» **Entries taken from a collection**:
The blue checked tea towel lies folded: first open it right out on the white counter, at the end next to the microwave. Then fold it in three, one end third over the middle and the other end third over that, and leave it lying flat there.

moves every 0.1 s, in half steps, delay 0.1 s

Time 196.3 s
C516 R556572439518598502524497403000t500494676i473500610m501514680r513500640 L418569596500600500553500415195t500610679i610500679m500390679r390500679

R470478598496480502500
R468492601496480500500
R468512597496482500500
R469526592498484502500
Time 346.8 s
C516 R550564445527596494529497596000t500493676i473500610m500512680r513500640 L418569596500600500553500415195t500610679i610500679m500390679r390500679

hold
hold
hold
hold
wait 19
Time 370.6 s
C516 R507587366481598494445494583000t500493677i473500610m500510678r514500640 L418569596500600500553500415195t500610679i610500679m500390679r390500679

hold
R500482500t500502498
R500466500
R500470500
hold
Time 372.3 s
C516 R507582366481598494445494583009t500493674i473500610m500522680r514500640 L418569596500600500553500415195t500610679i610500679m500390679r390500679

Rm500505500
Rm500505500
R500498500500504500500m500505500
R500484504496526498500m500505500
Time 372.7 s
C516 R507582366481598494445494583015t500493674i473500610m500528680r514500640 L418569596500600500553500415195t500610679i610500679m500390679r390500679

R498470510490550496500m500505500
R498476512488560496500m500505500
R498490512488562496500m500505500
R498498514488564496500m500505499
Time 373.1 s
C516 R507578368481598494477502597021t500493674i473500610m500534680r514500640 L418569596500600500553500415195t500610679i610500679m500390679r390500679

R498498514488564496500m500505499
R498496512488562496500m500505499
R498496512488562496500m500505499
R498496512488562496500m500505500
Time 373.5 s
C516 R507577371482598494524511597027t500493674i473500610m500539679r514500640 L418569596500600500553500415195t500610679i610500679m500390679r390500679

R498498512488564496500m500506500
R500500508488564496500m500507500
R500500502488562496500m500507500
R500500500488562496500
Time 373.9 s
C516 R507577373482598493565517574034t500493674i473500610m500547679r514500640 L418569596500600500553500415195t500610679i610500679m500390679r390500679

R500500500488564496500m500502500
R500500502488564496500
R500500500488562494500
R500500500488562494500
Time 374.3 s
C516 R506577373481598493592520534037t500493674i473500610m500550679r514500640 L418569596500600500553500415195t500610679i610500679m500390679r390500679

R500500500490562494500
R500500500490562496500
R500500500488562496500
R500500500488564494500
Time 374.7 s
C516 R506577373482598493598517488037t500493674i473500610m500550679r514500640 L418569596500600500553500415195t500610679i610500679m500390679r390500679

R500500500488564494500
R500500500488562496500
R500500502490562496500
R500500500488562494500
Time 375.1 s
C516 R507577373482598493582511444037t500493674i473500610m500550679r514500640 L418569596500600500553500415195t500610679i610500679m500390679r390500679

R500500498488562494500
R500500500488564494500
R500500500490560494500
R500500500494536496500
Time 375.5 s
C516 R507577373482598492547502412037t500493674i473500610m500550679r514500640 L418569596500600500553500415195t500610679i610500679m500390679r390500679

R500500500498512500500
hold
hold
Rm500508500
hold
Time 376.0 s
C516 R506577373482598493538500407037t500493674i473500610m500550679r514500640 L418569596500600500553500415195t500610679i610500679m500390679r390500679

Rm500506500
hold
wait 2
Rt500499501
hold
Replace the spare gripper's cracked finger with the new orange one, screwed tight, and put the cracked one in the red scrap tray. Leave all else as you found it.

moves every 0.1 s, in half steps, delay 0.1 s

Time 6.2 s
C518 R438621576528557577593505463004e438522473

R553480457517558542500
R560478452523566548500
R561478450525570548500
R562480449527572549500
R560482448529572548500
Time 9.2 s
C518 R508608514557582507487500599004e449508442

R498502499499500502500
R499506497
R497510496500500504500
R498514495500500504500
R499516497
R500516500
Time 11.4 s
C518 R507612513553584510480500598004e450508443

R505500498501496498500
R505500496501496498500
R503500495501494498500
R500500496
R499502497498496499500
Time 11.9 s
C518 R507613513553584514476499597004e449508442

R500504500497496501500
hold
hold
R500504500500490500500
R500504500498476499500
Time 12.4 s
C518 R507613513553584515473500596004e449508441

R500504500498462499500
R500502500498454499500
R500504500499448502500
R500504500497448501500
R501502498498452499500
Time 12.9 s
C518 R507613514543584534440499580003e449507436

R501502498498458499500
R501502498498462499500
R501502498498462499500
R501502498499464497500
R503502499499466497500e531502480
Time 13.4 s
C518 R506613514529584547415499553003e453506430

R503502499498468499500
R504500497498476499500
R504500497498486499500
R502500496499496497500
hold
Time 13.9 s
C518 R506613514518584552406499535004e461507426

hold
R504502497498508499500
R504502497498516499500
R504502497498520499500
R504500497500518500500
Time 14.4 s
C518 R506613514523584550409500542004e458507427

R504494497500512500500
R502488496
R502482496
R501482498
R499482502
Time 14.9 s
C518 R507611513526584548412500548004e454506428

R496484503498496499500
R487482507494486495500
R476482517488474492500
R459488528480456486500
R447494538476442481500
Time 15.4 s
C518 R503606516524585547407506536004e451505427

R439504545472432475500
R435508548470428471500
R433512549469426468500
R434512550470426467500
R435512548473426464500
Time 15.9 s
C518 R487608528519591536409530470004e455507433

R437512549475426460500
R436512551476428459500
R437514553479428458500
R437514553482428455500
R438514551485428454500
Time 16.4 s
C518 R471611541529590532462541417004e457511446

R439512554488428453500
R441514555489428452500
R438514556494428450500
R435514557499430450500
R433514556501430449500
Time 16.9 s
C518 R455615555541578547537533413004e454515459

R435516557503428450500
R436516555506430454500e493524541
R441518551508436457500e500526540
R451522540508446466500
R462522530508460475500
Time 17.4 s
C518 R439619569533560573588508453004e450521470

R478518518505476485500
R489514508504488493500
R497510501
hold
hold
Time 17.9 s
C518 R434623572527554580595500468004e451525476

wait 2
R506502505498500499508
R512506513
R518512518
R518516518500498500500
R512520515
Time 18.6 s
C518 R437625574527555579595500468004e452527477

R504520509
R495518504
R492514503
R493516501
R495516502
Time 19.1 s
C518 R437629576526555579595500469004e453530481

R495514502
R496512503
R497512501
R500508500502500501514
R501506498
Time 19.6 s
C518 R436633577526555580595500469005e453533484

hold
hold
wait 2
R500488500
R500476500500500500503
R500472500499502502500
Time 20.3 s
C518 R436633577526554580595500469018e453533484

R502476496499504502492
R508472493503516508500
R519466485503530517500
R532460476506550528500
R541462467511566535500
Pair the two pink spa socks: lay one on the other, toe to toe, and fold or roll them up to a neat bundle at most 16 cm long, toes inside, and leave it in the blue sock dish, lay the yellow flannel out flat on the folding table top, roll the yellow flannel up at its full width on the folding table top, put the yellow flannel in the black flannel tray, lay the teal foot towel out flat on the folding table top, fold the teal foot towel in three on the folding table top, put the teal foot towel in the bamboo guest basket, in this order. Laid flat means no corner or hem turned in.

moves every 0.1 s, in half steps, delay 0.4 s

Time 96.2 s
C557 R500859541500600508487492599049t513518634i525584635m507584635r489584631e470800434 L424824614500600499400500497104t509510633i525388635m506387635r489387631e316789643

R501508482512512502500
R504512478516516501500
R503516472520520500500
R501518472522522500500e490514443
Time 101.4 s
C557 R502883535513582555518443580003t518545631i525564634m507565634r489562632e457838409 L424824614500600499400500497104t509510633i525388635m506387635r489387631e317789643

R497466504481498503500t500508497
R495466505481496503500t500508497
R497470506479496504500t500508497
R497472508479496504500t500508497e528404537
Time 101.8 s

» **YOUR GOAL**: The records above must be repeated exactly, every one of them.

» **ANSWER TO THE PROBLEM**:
The blue checked tea towel lies folded: first open it right out on the white counter, at the end next to the microwave. Then fold it in three, one end third over the middle and the other end third over that, and leave it lying flat there.

moves every 0.1 s, in half steps, delay 0.1 s

Time 196.3 s
C516 R556572439518598502524497403000t500494676i473500610m501514680r513500640 L418569596500600500553500415195t500610679i610500679m500390679r390500679

R470478598496480502500
R468492601496480500500
R468512597496482500500
R469526592498484502500
Time 346.8 s
C516 R550564445527596494529497596000t500493676i473500610m500512680r513500640 L418569596500600500553500415195t500610679i610500679m500390679r390500679

hold
hold
hold
hold
wait 19
Time 370.6 s
C516 R507587366481598494445494583000t500493677i473500610m500510678r514500640 L418569596500600500553500415195t500610679i610500679m500390679r390500679

hold
R500482500t500502498
R500466500
R500470500
hold
Time 372.3 s
C516 R507582366481598494445494583009t500493674i473500610m500522680r514500640 L418569596500600500553500415195t500610679i610500679m500390679r390500679

Rm500505500
Rm500505500
R500498500500504500500m500505500
R500484504496526498500m500505500
Time 372.7 s
C516 R507582366481598494445494583015t500493674i473500610m500528680r514500640 L418569596500600500553500415195t500610679i610500679m500390679r390500679

R498470510490550496500m500505500
R498476512488560496500m500505500
R498490512488562496500m500505500
R498498514488564496500m500505499
Time 373.1 s
C516 R507578368481598494477502597021t500493674i473500610m500534680r514500640 L418569596500600500553500415195t500610679i610500679m500390679r390500679

R498498514488564496500m500505499
R498496512488562496500m500505499
R498496512488562496500m500505499
R498496512488562496500m500505500
Time 373.5 s
C516 R507577371482598494524511597027t500493674i473500610m500539679r514500640 L418569596500600500553500415195t500610679i610500679m500390679r390500679

R498498512488564496500m500506500
R500500508488564496500m500507500
R500500502488562496500m500507500
R500500500488562496500
Time 373.9 s
C516 R507577373482598493565517574034t500493674i473500610m500547679r514500640 L418569596500600500553500415195t500610679i610500679m500390679r390500679

R500500500488564496500m500502500
R500500502488564496500
R500500500488562494500
R500500500488562494500
Time 374.3 s
C516 R506577373481598493592520534037t500493674i473500610m500550679r514500640 L418569596500600500553500415195t500610679i610500679m500390679r390500679

R500500500490562494500
R500500500490562496500
R500500500488562496500
R500500500488564494500
Time 374.7 s
C516 R506577373482598493598517488037t500493674i473500610m500550679r514500640 L418569596500600500553500415195t500610679i610500679m500390679r390500679

R500500500488564494500
R500500500488562496500
R500500502490562496500
R500500500488562494500
Time 375.1 s
C516 R507577373482598493582511444037t500493674i473500610m500550679r514500640 L418569596500600500553500415195t500610679i610500679m500390679r390500679

R500500498488562494500
R500500500488564494500
R500500500490560494500
R500500500494536496500
Time 375.5 s
C516 R507577373482598492547502412037t500493674i473500610m500550679r514500640 L418569596500600500553500415195t500610679i610500679m500390679r390500679

R500500500498512500500
hold
hold
Rm500508500
hold
Time 376.0 s
C516 R506577373482598493538500407037t500493674i473500610m500550679r514500640 L418569596500600500553500415195t500610679i610500679m500390679r390500679

Rm500506500
hold
wait 2
Rt500499501
hold
Replace the spare gripper's cracked finger with the new orange one, screwed tight, and put the cracked one in the red scrap tray. Leave all else as you found it.

moves every 0.1 s, in half steps, delay 0.1 s

Time 6.2 s
C518 R438621576528557577593505463004e438522473

R553480457517558542500
R560478452523566548500
R561478450525570548500
R562480449527572549500
R560482448529572548500
Time 9.2 s
C518 R508608514557582507487500599004e449508442

R498502499499500502500
R499506497
R497510496500500504500
R498514495500500504500
R499516497
R500516500
Time 11.4 s
C518 R507612513553584510480500598004e450508443

R505500498501496498500
R505500496501496498500
R503500495501494498500
R500500496
R499502497498496499500
Time 11.9 s
C518 R507613513553584514476499597004e449508442

R500504500497496501500
hold
hold
R500504500500490500500
R500504500498476499500
Time 12.4 s
C518 R507613513553584515473500596004e449508441

R500504500498462499500
R500502500498454499500
R500504500499448502500
R500504500497448501500
R501502498498452499500
Time 12.9 s
C518 R507613514543584534440499580003e449507436

R501502498498458499500
R501502498498462499500
R501502498498462499500
R501502498499464497500
R503502499499466497500e531502480
Time 13.4 s
C518 R506613514529584547415499553003e453506430

R503502499498468499500
R504500497498476499500
R504500497498486499500
R502500496499496497500
hold
Time 13.9 s
C518 R506613514518584552406499535004e461507426

hold
R504502497498508499500
R504502497498516499500
R504502497498520499500
R504500497500518500500
Time 14.4 s
C518 R506613514523584550409500542004e458507427

R504494497500512500500
R502488496
R502482496
R501482498
R499482502
Time 14.9 s
C518 R507611513526584548412500548004e454506428

R496484503498496499500
R487482507494486495500
R476482517488474492500
R459488528480456486500
R447494538476442481500
Time 15.4 s
C518 R503606516524585547407506536004e451505427

R439504545472432475500
R435508548470428471500
R433512549469426468500
R434512550470426467500
R435512548473426464500
Time 15.9 s
C518 R487608528519591536409530470004e455507433

R437512549475426460500
R436512551476428459500
R437514553479428458500
R437514553482428455500
R438514551485428454500
Time 16.4 s
C518 R471611541529590532462541417004e457511446

R439512554488428453500
R441514555489428452500
R438514556494428450500
R435514557499430450500
R433514556501430449500
Time 16.9 s
C518 R455615555541578547537533413004e454515459

R435516557503428450500
R436516555506430454500e493524541
R441518551508436457500e500526540
R451522540508446466500
R462522530508460475500
Time 17.4 s
C518 R439619569533560573588508453004e450521470

R478518518505476485500
R489514508504488493500
R497510501
hold
hold
Time 17.9 s
C518 R434623572527554580595500468004e451525476

wait 2
R506502505498500499508
R512506513
R518512518
R518516518500498500500
R512520515
Time 18.6 s
C518 R437625574527555579595500468004e452527477

R504520509
R495518504
R492514503
R493516501
R495516502
Time 19.1 s
C518 R437629576526555579595500469004e453530481

R495514502
R496512503
R497512501
R500508500502500501514
R501506498
Time 19.6 s
C518 R436633577526555580595500469005e453533484

hold
hold
wait 2
R500488500
R500476500500500500503
R500472500499502502500
Time 20.3 s
C518 R436633577526554580595500469018e453533484

R502476496499504502492
R508472493503516508500
R519466485503530517500
R532460476506550528500
R541462467511566535500
Pair the two pink spa socks: lay one on the other, toe to toe, and fold or roll them up to a neat bundle at most 16 cm long, toes inside, and leave it in the blue sock dish, lay the yellow flannel out flat on the folding table top, roll the yellow flannel up at its full width on the folding table top, put the yellow flannel in the black flannel tray, lay the teal foot towel out flat on the folding table top, fold the teal foot towel in three on the folding table top, put the teal foot towel in the bamboo guest basket, in this order. Laid flat means no corner or hem turned in.

moves every 0.1 s, in half steps, delay 0.4 s

Time 96.2 s
C557 R500859541500600508487492599049t513518634i525584635m507584635r489584631e470800434 L424824614500600499400500497104t509510633i525388635m506387635r489387631e316789643

R501508482512512502500
R504512478516516501500
R503516472520520500500
R501518472522522500500e490514443
Time 101.4 s
C557 R502883535513582555518443580003t518545631i525564634m507565634r489562632e457838409 L424824614500600499400500497104t509510633i525388635m506387635r489387631e317789643

R497466504481498503500t500508497
R495466505481496503500t500508497
R497470506479496504500t500508497
R497472508479496504500t500508497e528404537
Time 101.8 s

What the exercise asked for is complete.